Fixamos em primeiro lugar, a Arménia: Território montanhoso entre a Turquia e o Irão, foi durante muitos anos um reino independente, disputado a partir do século XVI por persas e turcos. Em 1829 a Arménia oriental foi anexada à Rússia, enquanto na Arménia ocidental os turcos praticavam uma política de extermínio.

A Arménia voltaria a tornar-se independente em 1918, usando todavia os selos da Rússia, não denteados e com a sobrecarga violeta formada pelo monograma do governo arménio.

A Arménia tornar-se-ia depois uma República Soviética, em Novembro de 1920, data a partir da qual passaria a usar os selos correntes das emissões da URSS.

Em 1991 a Arménia declara de novo a sua independência, passando a emitir os seus próprios selos.


Selo 1 Selo 2
Fig. 1

Destacamos na Fig. 1 a gravura da sua bandeira como grafismo da sua primeira emissão, configurando dessa forma os dois sinais característicos da definição da sua soberania.


Postal
Fig. 2

Na figura 2 apresentamos uma carta de Erivan, sua capital.


2- Azerbaijão

O Azerbaijão é constituído pela vasta planície do Kura, limitada pelo Caucaso e pelas montanhas da Arménia.


Fig. 4
Fig. 3

De 1919 a 1921, como República Federativa Soviética, emitiu selos próprios de onde se destaca uma longa série em favor das vítimas da fome.

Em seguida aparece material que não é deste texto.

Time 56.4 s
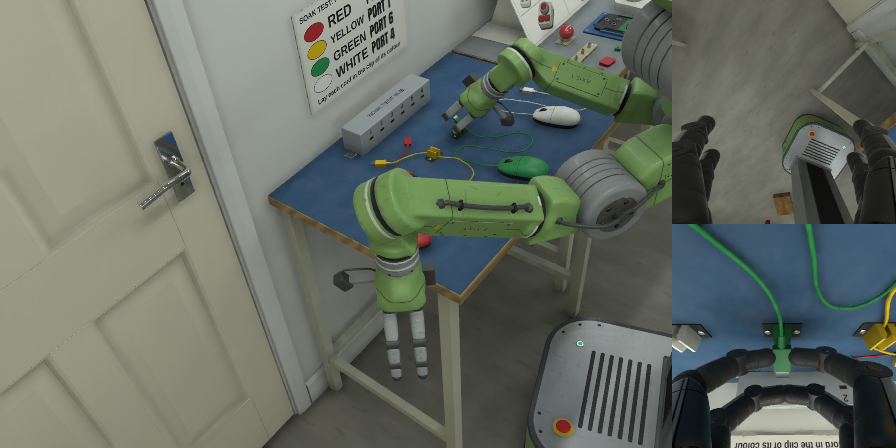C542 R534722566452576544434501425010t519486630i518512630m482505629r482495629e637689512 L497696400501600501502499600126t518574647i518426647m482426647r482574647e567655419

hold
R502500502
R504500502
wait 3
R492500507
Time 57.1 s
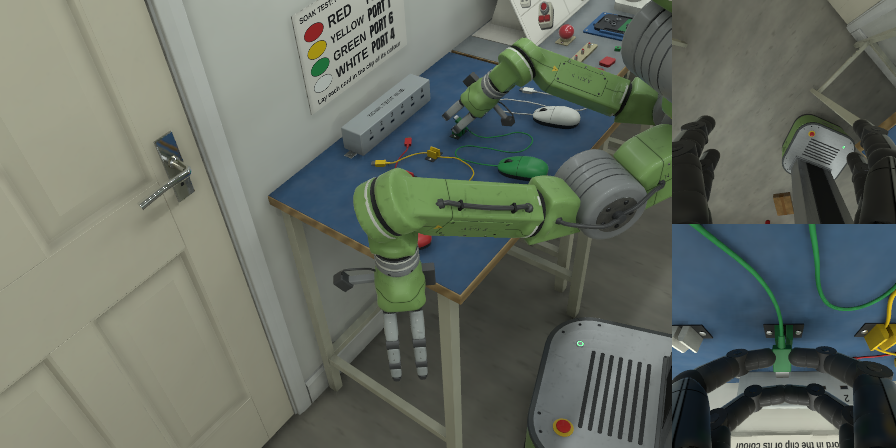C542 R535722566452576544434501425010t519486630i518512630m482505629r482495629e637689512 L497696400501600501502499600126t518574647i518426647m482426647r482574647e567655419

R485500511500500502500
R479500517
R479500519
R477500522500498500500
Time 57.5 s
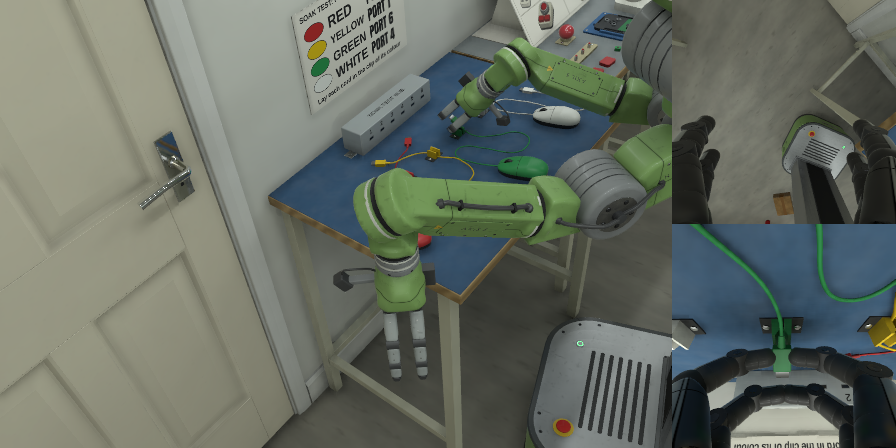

Em 1921 tornar-se-ia República Soviética, integrando-se assim no território da União, passando consequentemente a utilizar os selos correntes da URSS. (Fig. 3) Selo dedicado ao Azerbaijão.

Em 1991, o Azerbaijão retoma a sua independência.

São naturalmente profundas as alterações sofridas na área da circulação postal, pelas várias repúblicas, agora a contas com a sua definição política, a demarcação do seu território, a consagração reconhecida da sua soberania.

No seu conjunto, elas constituem um incontornável catálogo de acidentes possíveis, com enorme reflexo sobre a filatelia, como tentaremos documentar nos próximos artigos.